STRUCTURE AND DEVELOPMENT OF VIRUSES OF THE PSITTACOSIS-LYMPHOGRANULOMA GROUP OBSERVED IN THE ELECTRON MICROSCOPE

Abstract
In thin sections of lungs of mice infected with the Maeda strain, a member of the psittacosis-lymphogranuloma group isolated from a cow, viral forms were classified into elementary bodies, intermediate forms, large forms, and incomplete forms. In addition to these viral forms, the matrix which was considered to be a pre-existing component of viral forms was described. Inclusion bodies, which were intracellular colonies of these viral structures, could be divided into four types according to the prevailing kind of viral structures contained. In chorio-allantoic membranes of embryonated eggs inoculated with Cal 10 strain of meningopneumonitis virus, the development of viral forms was followed according to the lapse of time after inoculation.
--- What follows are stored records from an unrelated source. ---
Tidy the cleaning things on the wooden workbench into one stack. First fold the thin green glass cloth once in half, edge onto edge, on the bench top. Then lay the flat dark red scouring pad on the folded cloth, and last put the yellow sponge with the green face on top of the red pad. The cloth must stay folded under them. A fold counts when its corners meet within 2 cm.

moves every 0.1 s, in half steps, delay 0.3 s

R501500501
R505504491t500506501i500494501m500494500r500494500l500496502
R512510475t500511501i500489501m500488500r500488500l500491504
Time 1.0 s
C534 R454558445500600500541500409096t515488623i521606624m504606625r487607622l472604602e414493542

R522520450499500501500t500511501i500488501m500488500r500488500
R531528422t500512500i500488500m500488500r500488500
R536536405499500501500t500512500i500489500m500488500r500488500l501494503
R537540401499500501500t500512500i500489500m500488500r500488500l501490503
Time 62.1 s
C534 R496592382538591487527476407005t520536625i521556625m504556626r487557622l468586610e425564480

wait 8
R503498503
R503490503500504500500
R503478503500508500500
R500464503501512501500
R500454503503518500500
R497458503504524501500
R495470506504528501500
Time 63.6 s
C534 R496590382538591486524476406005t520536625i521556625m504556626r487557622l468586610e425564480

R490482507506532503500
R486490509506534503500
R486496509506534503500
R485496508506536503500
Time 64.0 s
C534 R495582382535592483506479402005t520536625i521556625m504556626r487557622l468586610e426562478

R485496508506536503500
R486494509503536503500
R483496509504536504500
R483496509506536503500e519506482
The matrix was a viral structure which appeared first in the cytoplasm of infected cells. In the next stage, incomplete limiting membranes developed in the periphery of the matrix and enclosed portions of the matrix progressively, thus giving rise to the incomplete forms. Then large forms developed by the completion of limiting membranes. Viral forms in these stages of development were segmented by the constriction of limiting membranes. The large forms reduced in size gradually to transform into intermediate forms, from which elementary bodies, the virus at its terminal stage of development, developed.